Mummification is generally considered to be the artificial process by which the bodies of (usually notable) persons, as well as those of sacred animals, are intentionally preserved after death by treating them with various substances such as spices, gums, bitumen or natron. The practice seems to have been attempted by various peoples at various times throughout the world, but most were little more than crude attempts at an art that attained its greatest sophistication under the ancient Egyptians.

Not only did the ancient Egyptians achieve outstanding success in their preservation of the dead and their raising of the art of mummification to a state of virtual perfection, but they also seem to have developed it into an industry practised continuously for almost 4,000 years. Yet, like those other gigantic monuments to Egyptian civilization, the Pyramids, mummification is still one of Egypt’s many mysteries. No one today is certain whenhow, and apart from its later religious significance, even why the practice originated. None of the ancient Egyptians’ records that have so far been discovered has been of much assistance in answering these questions. Even the earliest of these implies that the practice was already well established, if not perfected.

Early Egyptian Mummies

At least in part, the explanation as to the origins of mummification may lie in the climatic conditions of the country itself.  The combination of Egypt’s dry climate and the hot desert sands in which the earliest Predynastic dead were buried is believed to have caused the bodies to dry out and mummify naturally.  The graves of this early period were mostly shallow and the bodies were covered simply with an animal skin or woven mat.  As their moisture content (about three-quarters of a human body) was absorbed by the surrounding dry sand, bacteria could not breed and cause decay, and so the bodies were preserved.  Modern scholars and archaeologists who have uncovered such early burials have found almost perfectly preserved, skin-covered skeletons, often with some of the hair remaining upon their heads.

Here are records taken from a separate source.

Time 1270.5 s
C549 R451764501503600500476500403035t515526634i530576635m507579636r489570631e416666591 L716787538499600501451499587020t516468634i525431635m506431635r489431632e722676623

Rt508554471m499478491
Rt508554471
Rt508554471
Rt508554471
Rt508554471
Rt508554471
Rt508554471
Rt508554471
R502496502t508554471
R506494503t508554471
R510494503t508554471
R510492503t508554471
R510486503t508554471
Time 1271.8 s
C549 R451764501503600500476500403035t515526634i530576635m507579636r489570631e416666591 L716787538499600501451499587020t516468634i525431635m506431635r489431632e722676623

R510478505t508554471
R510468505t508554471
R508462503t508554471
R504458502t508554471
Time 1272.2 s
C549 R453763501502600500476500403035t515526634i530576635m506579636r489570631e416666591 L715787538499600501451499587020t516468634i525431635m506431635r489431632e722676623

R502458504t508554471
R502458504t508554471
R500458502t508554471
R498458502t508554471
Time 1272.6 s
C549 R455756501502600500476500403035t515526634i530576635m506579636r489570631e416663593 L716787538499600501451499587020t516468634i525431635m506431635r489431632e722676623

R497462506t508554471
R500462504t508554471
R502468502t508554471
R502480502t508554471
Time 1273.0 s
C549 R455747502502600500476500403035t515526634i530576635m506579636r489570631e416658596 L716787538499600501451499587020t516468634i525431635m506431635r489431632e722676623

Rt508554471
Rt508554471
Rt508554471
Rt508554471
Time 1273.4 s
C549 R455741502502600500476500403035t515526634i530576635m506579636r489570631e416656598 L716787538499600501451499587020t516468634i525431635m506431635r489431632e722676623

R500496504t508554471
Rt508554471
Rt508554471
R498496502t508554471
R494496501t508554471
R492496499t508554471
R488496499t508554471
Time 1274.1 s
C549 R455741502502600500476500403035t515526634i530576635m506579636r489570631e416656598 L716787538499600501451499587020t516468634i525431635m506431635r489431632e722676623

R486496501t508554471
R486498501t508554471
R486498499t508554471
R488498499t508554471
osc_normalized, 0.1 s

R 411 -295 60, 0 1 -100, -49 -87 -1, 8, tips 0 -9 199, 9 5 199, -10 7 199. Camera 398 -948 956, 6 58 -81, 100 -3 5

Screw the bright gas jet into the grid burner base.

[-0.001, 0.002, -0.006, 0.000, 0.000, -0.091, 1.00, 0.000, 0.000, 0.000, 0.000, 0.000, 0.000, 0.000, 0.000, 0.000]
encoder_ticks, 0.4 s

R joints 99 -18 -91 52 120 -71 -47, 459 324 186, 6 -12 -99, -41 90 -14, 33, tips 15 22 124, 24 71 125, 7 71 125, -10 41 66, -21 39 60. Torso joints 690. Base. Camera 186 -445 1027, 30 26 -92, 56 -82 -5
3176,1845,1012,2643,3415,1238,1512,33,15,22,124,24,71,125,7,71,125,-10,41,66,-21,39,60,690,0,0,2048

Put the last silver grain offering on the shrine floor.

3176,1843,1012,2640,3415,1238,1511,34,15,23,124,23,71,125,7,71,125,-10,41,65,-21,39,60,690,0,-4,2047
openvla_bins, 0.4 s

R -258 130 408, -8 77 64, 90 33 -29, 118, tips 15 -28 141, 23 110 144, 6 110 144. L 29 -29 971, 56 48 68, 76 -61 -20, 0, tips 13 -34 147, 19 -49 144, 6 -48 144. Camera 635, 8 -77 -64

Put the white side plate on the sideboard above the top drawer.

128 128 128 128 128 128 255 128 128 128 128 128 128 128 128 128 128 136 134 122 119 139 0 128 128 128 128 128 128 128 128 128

Isolation from the sand and its preserving effects as burial customs became ever more elaborate, with the building of chambers for the dead to rest in, towards the end of the Predynastic Period is thought to have inspired the ancient Egyptians to begin attempting to preserve the dead by artificial means. Information about the first three Egyptian Dynasties remains limited and is often contradictory. However, anecdotal evidence dated to the Second Dynasty and the reign of the fifth king (whose name has been variously transcribed as SethenesSened or Senedj), apparently indicates that the Egyptians had a well-enough established system of burial customs and beliefs, as well as sufficient anatomical knowledge, to at least attempt the mummification of bodies by this stage.